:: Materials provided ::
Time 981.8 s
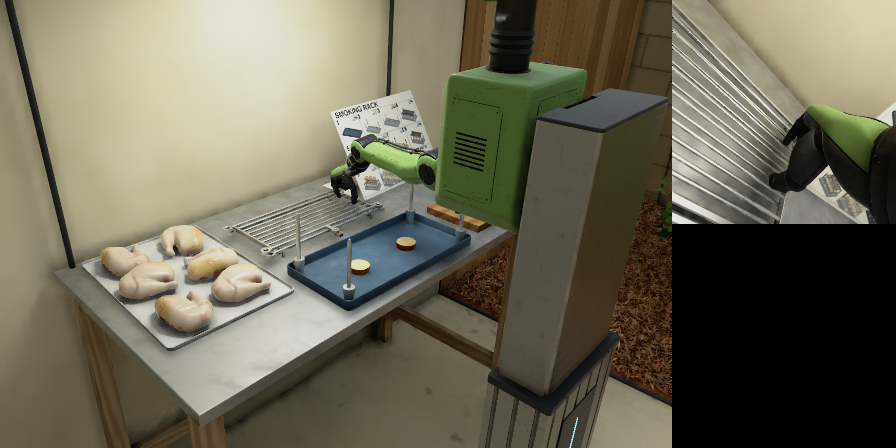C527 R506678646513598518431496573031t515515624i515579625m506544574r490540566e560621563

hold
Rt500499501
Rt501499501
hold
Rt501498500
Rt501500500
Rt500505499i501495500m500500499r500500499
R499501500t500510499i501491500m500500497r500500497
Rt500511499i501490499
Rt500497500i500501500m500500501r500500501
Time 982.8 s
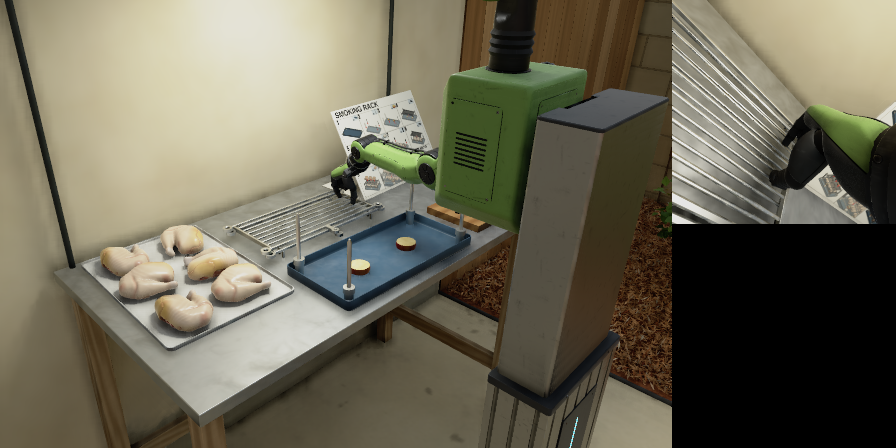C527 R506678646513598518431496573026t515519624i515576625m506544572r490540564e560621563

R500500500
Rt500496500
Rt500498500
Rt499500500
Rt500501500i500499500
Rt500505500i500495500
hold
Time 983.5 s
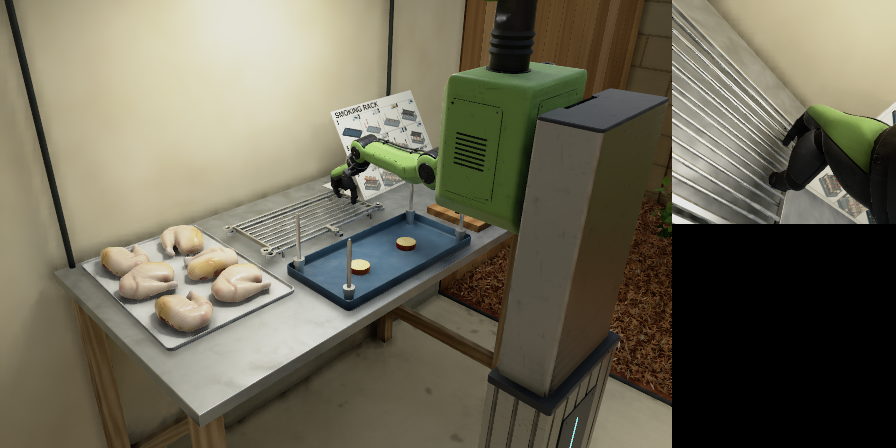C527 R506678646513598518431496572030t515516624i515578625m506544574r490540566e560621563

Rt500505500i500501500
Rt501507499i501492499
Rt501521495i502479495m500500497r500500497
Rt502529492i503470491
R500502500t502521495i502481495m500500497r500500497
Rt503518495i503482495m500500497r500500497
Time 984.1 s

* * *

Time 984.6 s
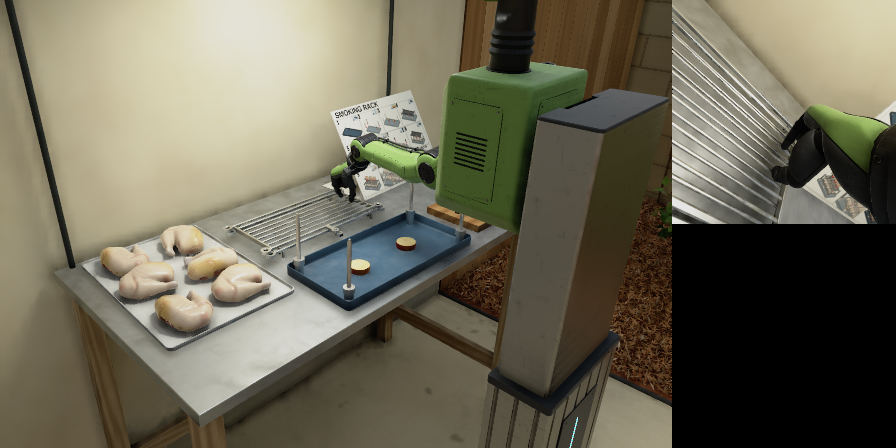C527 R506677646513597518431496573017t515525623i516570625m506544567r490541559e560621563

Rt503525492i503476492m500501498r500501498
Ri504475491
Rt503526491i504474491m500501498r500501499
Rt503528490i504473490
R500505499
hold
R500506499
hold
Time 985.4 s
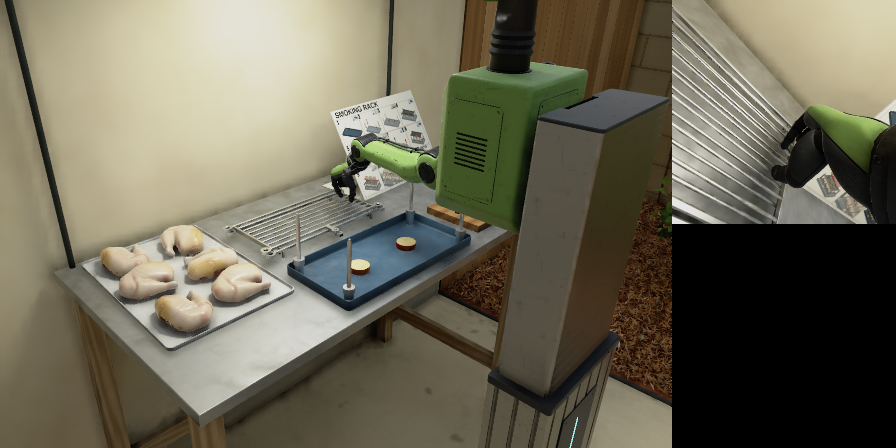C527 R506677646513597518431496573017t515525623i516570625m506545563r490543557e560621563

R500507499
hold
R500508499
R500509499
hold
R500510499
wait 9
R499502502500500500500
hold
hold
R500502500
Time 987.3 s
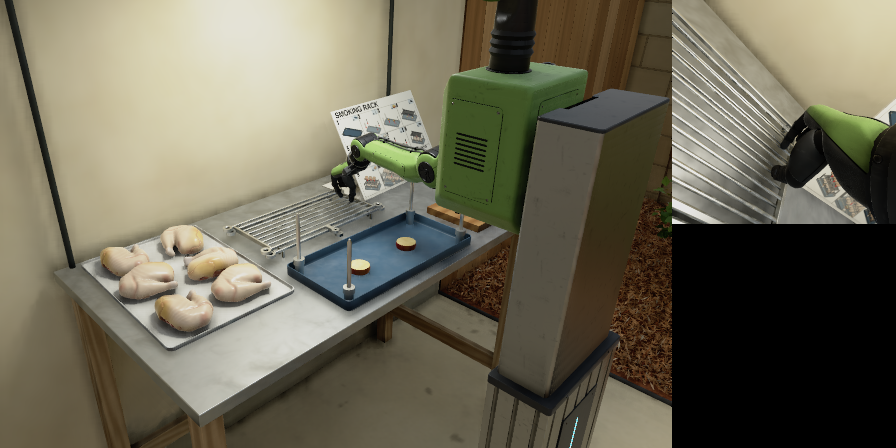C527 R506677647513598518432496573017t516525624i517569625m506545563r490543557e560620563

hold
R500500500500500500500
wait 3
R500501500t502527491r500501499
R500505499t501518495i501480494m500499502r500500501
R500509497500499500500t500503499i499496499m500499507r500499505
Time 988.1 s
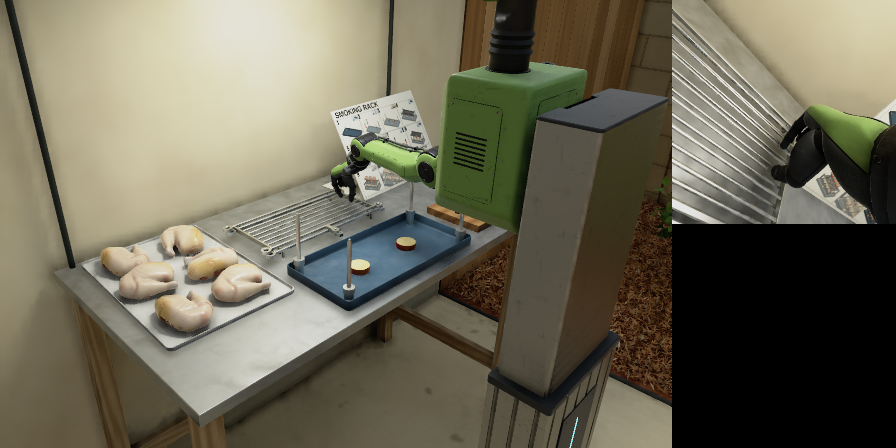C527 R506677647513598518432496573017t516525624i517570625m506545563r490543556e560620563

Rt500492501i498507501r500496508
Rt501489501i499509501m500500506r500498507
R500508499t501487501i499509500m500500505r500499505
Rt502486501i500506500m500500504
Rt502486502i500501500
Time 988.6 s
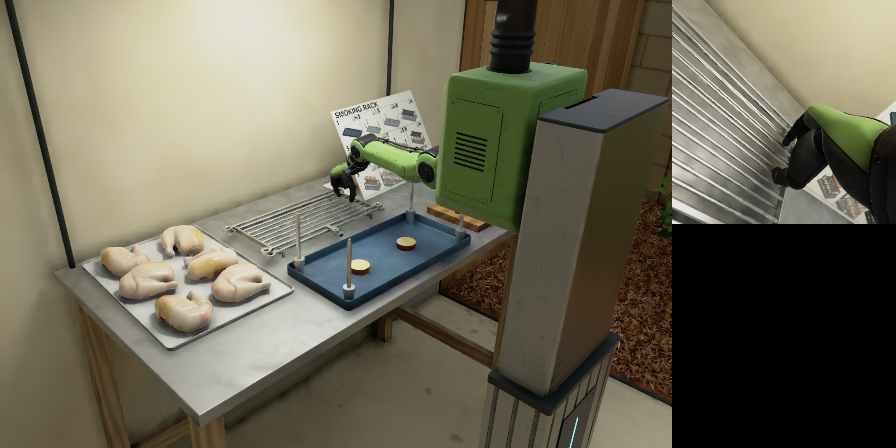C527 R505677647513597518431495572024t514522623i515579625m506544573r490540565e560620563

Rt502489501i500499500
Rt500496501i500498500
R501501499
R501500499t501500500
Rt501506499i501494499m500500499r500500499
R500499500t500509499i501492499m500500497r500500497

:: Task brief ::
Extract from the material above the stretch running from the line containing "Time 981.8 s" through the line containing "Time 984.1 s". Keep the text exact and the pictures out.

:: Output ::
Time 981.8 s
C527 R506678646513598518431496573031t515515624i515579625m506544574r490540566e560621563

hold
Rt500499501
Rt501499501
hold
Rt501498500
Rt501500500
Rt500505499i501495500m500500499r500500499
R499501500t500510499i501491500m500500497r500500497
Rt500511499i501490499
Rt500497500i500501500m500500501r500500501
Time 982.8 s
C527 R506678646513598518431496573026t515519624i515576625m506544572r490540564e560621563

R500500500
Rt500496500
Rt500498500
Rt499500500
Rt500501500i500499500
Rt500505500i500495500
hold
Time 983.5 s
C527 R506678646513598518431496572030t515516624i515578625m506544574r490540566e560621563

Rt500505500i500501500
Rt501507499i501492499
Rt501521495i502479495m500500497r500500497
Rt502529492i503470491
R500502500t502521495i502481495m500500497r500500497
Rt503518495i503482495m500500497r500500497
Time 984.1 s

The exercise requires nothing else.